To reduce redundancy, almost identical sequences and similar sequences among the four sets are removed from TrainSetA and nearly identical sequences within the RNA families and similar sequences between families are also removed from TestSetA. The operational definitions we used to generate TrainSetA (and other sets in this work) are the following: the sequences of a file are said to be ''nonidentical'' if no two sequences in the file have a BLASTN hit of >95% identity over at least 95% of length of one of the sequences. The sequences of a target file are ''dissimilar'' to those of a reference file if no target sequence has a BLASTN hit against the reference file with an e-value smaller than 0.0001 over at least 40% of the length of the target sequence. These are relatively relaxed conditions that would still allow to survive for instance a full- length RNA together with a small hairpin (usually extracted from the Protein Data Bank) from that same molecule. The training set TrainSetA was created by merging all nonidentical sequences from all mentioned sources in this paper and then removing similar sequences between the sets. The processing of other data sets is similar to TrainSetA.
The data of TrainSetA / TestSetA do not contain family information, rather they are a pair of standard benchmark test sets, containing completely different sequences, but they belong to an RNA structure set[2, 6, 23-25]. TrainSetB and TestSetB are selected from the seed sequences of 22 RNA families [5.8S rRNA, spliceosomal RNAs (U1, U4), seven riboswitches, two ribozymes, nine cis-regulatory RNAs (such as Internal Ribosome Entry Sites, leader and frameshift RNAs), and bacteriophage pRNA], and the sequences of the two are completely different. DataSetA doesn't contain RNA family information, while each RNA of DataSetB includes RNA family information. Table 2 and Table 3 detail the datasets.
Details of TrainSetA (3166 Sequences, 48% base-paired, 0.1% non-canonical) and TestSetA (3166 Sequences, 48% base-paired, 0.1% non-canonical)

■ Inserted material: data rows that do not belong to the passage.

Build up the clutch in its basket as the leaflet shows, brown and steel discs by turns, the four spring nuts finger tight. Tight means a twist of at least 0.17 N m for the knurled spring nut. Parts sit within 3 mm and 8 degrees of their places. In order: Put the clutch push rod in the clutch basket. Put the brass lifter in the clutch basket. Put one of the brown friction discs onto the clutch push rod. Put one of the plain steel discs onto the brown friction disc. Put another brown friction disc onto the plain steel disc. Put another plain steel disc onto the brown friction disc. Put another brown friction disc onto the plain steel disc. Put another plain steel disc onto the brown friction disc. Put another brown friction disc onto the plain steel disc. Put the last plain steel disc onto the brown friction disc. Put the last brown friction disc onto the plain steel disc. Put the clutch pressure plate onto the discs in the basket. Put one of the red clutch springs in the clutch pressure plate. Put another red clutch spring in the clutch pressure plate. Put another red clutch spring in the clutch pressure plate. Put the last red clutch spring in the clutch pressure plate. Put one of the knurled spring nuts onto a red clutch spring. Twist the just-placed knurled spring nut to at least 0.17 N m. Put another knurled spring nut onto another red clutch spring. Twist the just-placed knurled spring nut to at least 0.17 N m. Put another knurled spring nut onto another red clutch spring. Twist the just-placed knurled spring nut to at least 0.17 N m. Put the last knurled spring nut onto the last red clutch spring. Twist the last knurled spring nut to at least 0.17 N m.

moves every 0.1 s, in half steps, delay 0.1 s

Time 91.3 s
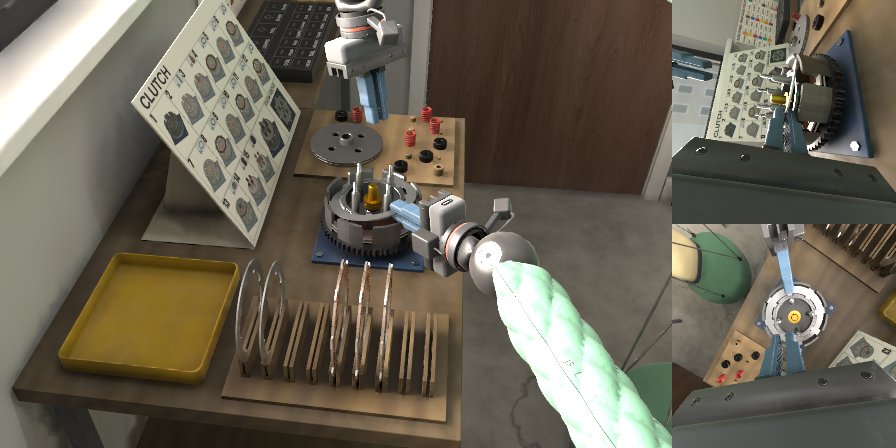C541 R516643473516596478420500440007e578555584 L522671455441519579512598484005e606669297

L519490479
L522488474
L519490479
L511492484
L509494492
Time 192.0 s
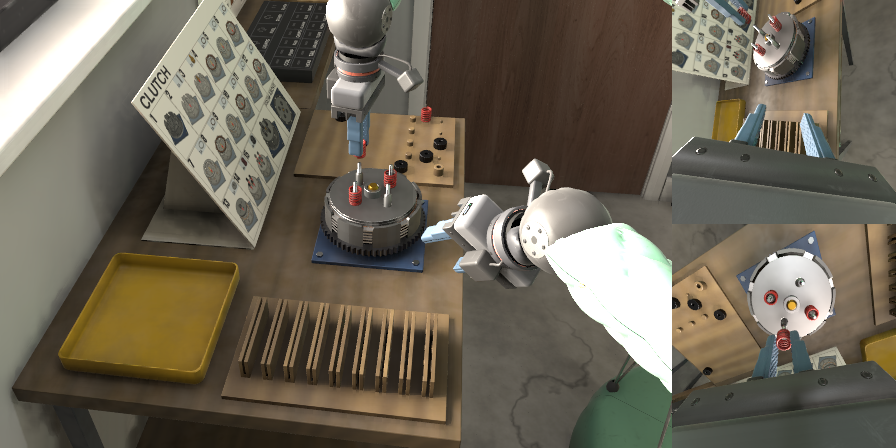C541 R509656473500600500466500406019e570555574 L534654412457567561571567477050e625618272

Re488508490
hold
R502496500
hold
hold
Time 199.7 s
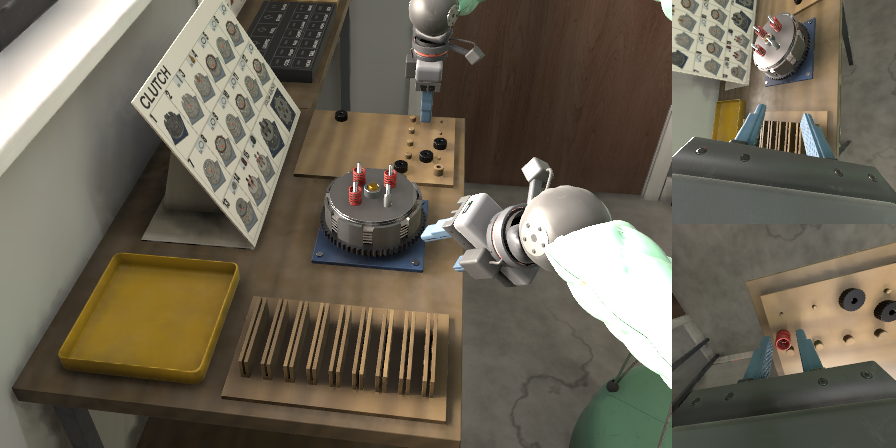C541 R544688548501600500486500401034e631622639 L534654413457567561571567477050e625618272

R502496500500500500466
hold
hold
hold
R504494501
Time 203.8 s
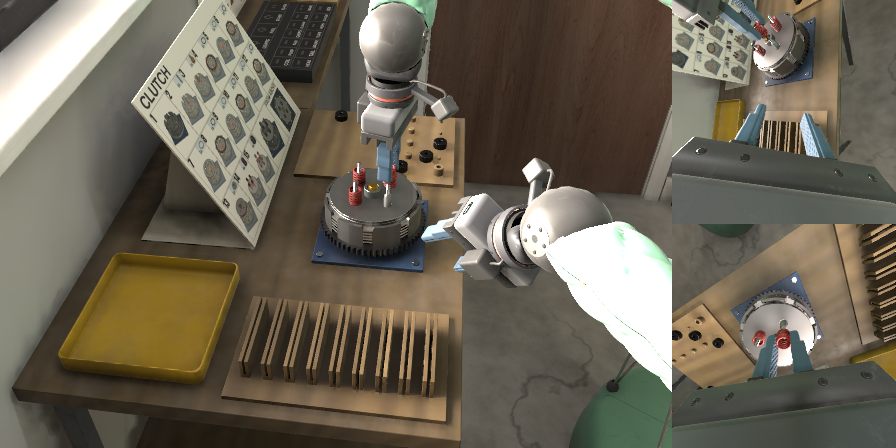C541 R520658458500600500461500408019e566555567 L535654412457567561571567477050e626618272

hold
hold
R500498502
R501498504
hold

RNA categories | Number (TrainSetA) | Number (TestSetA) |
---|---|---|
SSU/LSU domains | 1004 | 135 |
tRNA | 157 | 140 |
SRP RNA | 215 | 31 |
RNaseP RNA | 150 | 29 |
tmRNA | 266 | 63 |
5S RNA | 112 | 50 |
group Ⅰ introns | 50 | 28 |
group Ⅱ introns | 4 | 4 |
telomerase RNA | 12 | 30 |
<50 nts hairpins | 962 | 179 |
other structures | 234 | 8 |
Details of TrainSetB (1094 Sequences, 46% base-paired, 4.8% non-canonical) and TestSetB (430 Sequences, 44% base-paired, 8.3% non-canonical)

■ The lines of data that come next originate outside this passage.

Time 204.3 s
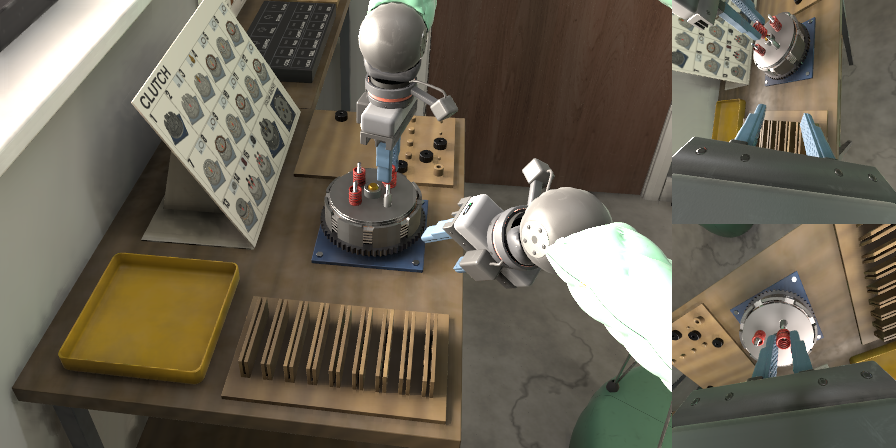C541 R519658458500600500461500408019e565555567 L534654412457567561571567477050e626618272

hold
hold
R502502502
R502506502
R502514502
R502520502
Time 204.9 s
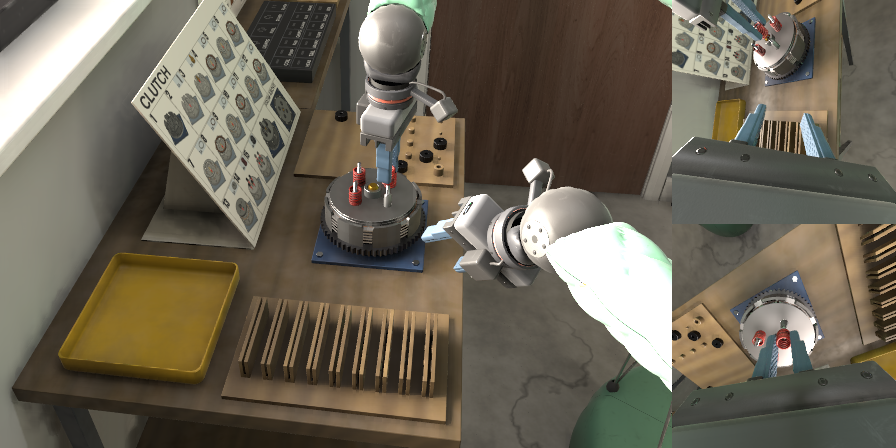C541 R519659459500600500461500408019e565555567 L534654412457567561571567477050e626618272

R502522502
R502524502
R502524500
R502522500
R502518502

RNA categories | Number (TrainSetB) | Number (TestSetB) |
---|---|---|
5.8S rRNA | 41 | 14 |
U1 | 40 | 18 |
U2 | 32 | 45 |
7 riboswitches | 365 | 233 |
2 ribozymes | 41 | 3 |
9 Cis regulatory RNAs | 575 | 116 |
bacteriophage pRNAs | 0 | 1 |
We define a folding rule as a specific SCFG (stochastic context-free grammar), containing the grammar model and probability parameters. The grammatical model is a set of grammatical rules describing the structural characteristics, and the probability parameters are the probability weights corresponding to these grammars. The tool, TORNADO, allows researchers to write grammatical rules to describe the various structural components of the RNA secondary structure, and as the literature details the specific structural rules that describe the structural features, this paper will not repeat them. The probability parameter of a folding rule is called a folding rule feature.

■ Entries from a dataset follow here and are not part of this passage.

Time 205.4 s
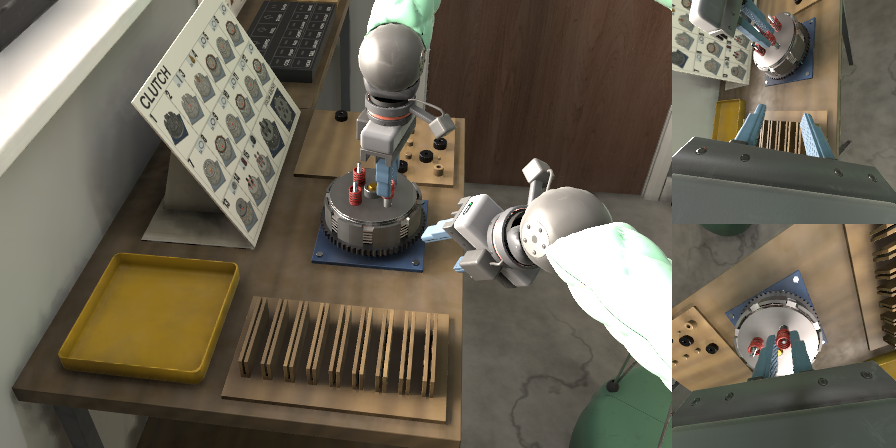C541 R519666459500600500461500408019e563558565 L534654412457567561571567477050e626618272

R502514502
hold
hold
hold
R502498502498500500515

In a certain SCFG grammar model (e.g. g6 grammar[24]), a derivation corresponds to a specific secondary structure (semantically unambiguous), but for the same string, it can be generated by different derivations (syntactically ambiguous), so we can use the Cocke[26]-Younger[17]-Kasami[27] (CYK) algorithm, which is proposed by the three persons, to calculate the derivation with maximum probability of an RNA sequence in a given SCFG to build a unique syntax tree using the sequence and structure information.
We consider the probability ω(r) of the feature (the generation rule) r in a certain derivation as a parameter, and use generative training to train the parameters. The generative probabilistic model (G) specifies the joint probability of a given RNA sequence s and a structure πs:
P(s, πs | G) = ∏r∈P ω(r)Cr(s, πs)
The joint probability is a multiplication of each featural probability ω(r), wherein P is the set of all grammar rules, s represents the sequence, πs represents the structure, r represents the features (generation rules) and Cr (s, πs) is the count of feature r appearing in structure πs. Assuming that the model has only one nonterminal, the parameters of the model satisfy:
∑r∈P ω(r) = 1
This paper uses Maximum Likelihood Estimation (MLE) to train the generative probabilistic model, the logarithm sum of all the joint probabilities is optimized via a training set containing RNA sequences s and corresponding structures πs, and the Lagrange multiplier method is used to calculate:
∑s∈S ∑r∈P log(ω(r))Cr(s, πs) - λ(∑r∈P ω(r) - 1)
The closed-form solution can be obtained:
ω(r)* = ∑s∈S Cr(s, πs) / ∑s∈S ∑p∈P Cp(s, πs), " r∈P
We can get the values of all parameters ω(r) by counting the frequency of each feature r occurring in the training set. According to the generating training method, the occurrence frequency of each feature of the RNA can be obtained by counting the number of each rule in the grammar tree, so as to approximate the features of the rule. Each folding rule feature is the probability, so it can be vectorized. Fig. 10 shows the feature extraction flow chart (we choose the hairpin loop derivation of g6e grammar, S → L → aFu → aLSu → acSu → acLu → acgu, as an example).
Feature extraction flowchart.
Using this process, we get the grammar tree from the sequence-structure information through the CYK algorithm, and obtain the frequencies of grammar rules via the generating training method. Finally, we can obtain the features of the folding rule.
The most common measurement indexes include ARI (Adjusted Rand Index), NMI (Normalized Mutual Information), AC (Accuracy), and Purity. In this research, ARI is chosen as the index, because it measures the degree of coincidence of the two data distributions. We want to confirm the consistency between the diversity of folding rules and the difference in the RNA families, which is consistent with the function of the ARI.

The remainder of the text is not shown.